Just as ironically, the most significant legal precedent for the 'baseball rule' in Minnesota has nothing to do with the Twins -- it's a 2003 decision by the Minnesota State Court of Appeals in the case of Alwin vs. St. Paul Saints Club, Inc. (scroll down to Spectator Injury Risks for the details) This decision includes the now-famous phrase "risks inherent to the game of baseball" which is used on the backs of tickets and in public address announcements to effectively immunize professional baseball clubs from liability for injuries.

Let's not forget that the dugout seats sell for good money, and if the stadium commission or the Twins themselves installed netting or screens, the reduced visibility would certainly lower the perceived value of the seats, much more than the increased safety. (This is also almost certainly why there isn't similar resistance to putting screens at Siefert or in Little League parks, where the facility owners are less profit-minded.)

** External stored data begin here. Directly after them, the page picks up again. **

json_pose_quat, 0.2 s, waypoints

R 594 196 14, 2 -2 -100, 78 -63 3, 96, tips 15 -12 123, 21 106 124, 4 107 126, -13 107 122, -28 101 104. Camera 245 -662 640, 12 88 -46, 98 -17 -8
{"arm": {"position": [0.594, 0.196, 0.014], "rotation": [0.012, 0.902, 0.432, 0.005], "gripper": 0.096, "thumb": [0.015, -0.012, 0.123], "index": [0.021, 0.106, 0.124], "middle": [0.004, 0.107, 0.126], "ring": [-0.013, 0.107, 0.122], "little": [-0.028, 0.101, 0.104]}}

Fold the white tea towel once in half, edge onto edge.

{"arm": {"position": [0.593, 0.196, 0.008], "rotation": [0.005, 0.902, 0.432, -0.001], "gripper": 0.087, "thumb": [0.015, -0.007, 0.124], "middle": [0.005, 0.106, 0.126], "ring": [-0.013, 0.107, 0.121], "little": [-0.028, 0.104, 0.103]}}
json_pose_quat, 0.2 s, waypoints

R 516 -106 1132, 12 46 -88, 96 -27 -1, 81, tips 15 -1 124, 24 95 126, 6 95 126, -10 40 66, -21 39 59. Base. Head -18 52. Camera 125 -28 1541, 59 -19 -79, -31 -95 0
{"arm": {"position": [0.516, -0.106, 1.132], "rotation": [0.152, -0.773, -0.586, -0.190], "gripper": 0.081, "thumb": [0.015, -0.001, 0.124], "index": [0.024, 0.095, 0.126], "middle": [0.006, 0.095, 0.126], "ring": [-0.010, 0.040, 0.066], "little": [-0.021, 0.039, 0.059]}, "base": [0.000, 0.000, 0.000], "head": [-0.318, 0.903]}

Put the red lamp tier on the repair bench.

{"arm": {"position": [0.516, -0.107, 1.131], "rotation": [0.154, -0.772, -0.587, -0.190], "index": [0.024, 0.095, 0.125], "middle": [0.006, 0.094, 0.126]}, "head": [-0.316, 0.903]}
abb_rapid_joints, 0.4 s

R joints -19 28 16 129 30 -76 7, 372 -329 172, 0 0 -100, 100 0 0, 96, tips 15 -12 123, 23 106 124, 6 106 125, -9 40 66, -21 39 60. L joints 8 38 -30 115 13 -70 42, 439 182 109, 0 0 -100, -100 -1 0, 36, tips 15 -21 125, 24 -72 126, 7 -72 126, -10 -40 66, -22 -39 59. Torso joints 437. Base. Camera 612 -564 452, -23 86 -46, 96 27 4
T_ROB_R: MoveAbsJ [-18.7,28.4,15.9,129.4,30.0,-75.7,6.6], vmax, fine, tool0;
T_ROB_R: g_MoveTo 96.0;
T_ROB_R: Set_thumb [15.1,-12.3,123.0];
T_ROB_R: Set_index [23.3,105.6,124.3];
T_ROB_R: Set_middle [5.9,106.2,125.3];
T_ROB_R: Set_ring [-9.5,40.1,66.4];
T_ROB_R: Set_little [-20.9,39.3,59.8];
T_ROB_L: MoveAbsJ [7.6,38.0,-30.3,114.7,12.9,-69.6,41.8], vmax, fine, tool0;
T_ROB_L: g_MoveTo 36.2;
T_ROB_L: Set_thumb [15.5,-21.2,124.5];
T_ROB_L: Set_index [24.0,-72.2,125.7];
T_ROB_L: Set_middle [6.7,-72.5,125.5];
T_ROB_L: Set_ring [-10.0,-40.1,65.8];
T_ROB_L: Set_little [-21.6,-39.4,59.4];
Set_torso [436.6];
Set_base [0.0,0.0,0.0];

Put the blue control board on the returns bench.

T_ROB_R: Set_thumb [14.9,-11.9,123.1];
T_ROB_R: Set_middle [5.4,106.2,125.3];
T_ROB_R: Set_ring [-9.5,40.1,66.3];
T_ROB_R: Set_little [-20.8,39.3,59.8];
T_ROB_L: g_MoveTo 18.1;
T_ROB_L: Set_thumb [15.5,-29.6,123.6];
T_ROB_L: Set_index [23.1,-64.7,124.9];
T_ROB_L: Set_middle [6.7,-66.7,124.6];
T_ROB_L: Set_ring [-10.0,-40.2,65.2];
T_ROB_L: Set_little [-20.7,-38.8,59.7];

Now I don't want to wholly demonize the Twins organization here -- they do make an effort to inform people of the risks of being hit with a batted ball. As noted, there's a notice on every ticket, and, at the Metrodome at least, there was a PA announcement before every game warning fans of the dangers. There are warnings on the Twins website, even for the spring training page. But the reality is that these warnings aren't really effective, just as similar warnings in 19th century worksites didn't prevent significant numbers of major injuries to workers on the powerful machines of the day -- what finally lowered the rate of serious injury was when government started holding the owners of the machines liable for the injuries to their workers. Once it was a question of the pocketbook, the cheap and ineffective warnings combined with blaming the workers ended and owners invested in safer machinery and better training to actively reduce worker injuries, because in the long run, that was cheaper than paying for the injured workers' treatment.

It's also interesting to note that sometimes the courts ignore the 'baseball rule' -- it's rare, and usually involves injury to a child where the court finds that the parent did his or her best to uphold her duty to protect and care for their children. But, as noted at this site, largely this just complicates the issue and makes it less clear when or to what degree the 'baseball rule' applies and how much liability is negated by its application.

Perhaps it's time to end the 'baseball rule' and make baseball clubs liable for the injuries done to their fans. Based on the last serious injury I can find in the local media, it's just about time for another one anyway.